On-device LLM inference on phones went from research to platform-supported in 2024-2025. Apple's Foundation Models framework and Google's Gemini Nano API made small-model inference a first-class platform capability. Knowing what's available — and what's not — shapes mobile app design in 2026.
Apple Foundation Models
3B-parameter on-device model + per-app fine-tunes via LoRA-style adapters. Accessible via Swift API. ~30-50 tokens/sec on iPhone 15+. Private (data never leaves device). Capabilities: text summary, classification, generation, tool use.
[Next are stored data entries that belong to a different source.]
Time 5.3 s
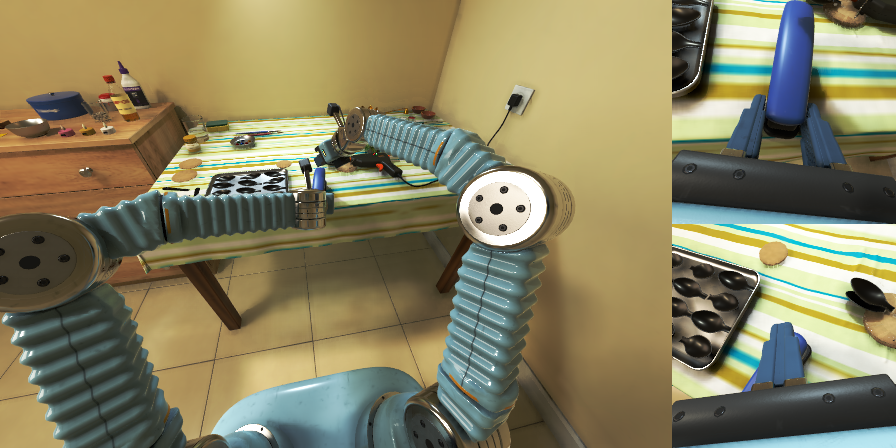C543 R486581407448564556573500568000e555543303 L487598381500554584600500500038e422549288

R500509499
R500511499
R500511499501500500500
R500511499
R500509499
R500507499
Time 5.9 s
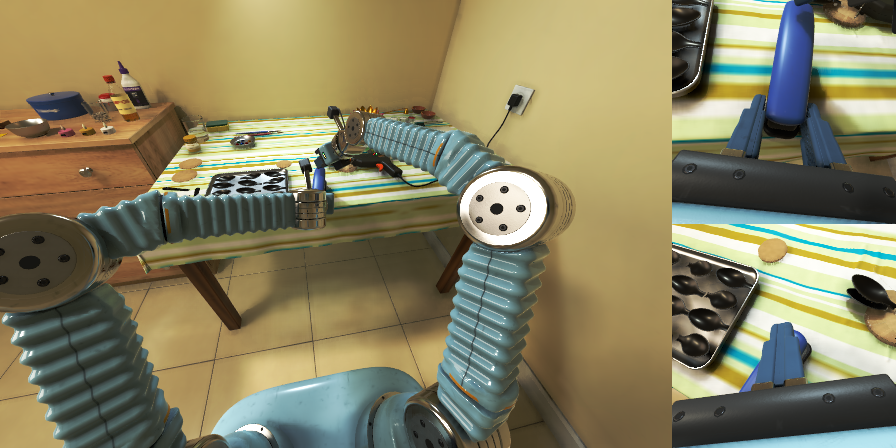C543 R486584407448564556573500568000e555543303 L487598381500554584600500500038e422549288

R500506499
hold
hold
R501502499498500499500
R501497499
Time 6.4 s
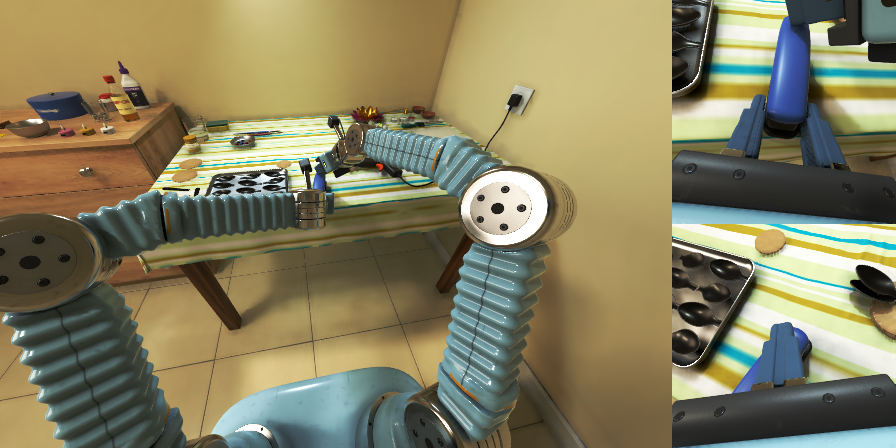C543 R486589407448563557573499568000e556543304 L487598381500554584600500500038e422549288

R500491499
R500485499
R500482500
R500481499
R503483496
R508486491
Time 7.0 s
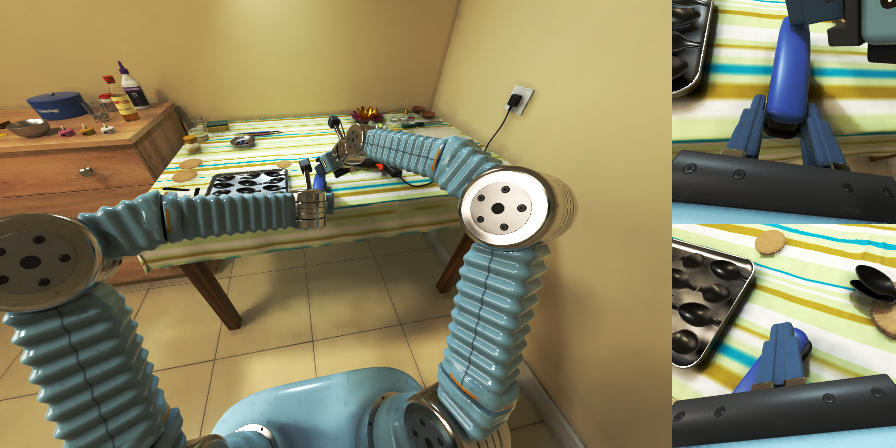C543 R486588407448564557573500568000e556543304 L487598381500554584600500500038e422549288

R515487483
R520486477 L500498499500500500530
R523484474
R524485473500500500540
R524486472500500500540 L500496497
Limits: 4K context, no long-form generation.
Android Gemini Nano
Similar tier — smaller models embedded in the OS. Google APIs expose them on Pixel and increasingly other Android devices. AICore service runs them. Not yet universally available across Android device range — fragmentation is real.
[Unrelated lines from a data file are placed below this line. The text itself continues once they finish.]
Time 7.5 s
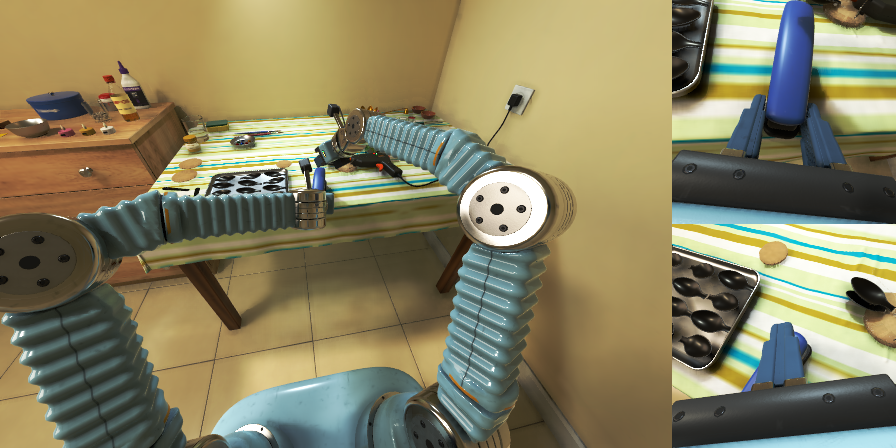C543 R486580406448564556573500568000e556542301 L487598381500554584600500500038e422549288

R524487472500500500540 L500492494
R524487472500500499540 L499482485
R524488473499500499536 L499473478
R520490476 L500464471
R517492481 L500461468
Cross-platform via Ollama / MLC / Llama.cpp
When platform APIs don't fit (need a specific model, need broader Android support), bundle a runtime. Ollama and MLC offer mobile builds. Llama.cpp ports work on iOS/Android. Higher app size cost (50-200MB).
Use cases that fit
Smart compose, autocorrect with intent, brief summaries, structured extraction from user input, voice agents with local STT, simple classification (spam, sentiment). Fast, private, offline.
Use cases that don't
Long-form writing assistance. Complex reasoning. Real-time chat (latency OK; quality won't match server). Knowledge-base Q&A requiring large knowledge. Fall back to server-side LLM for these.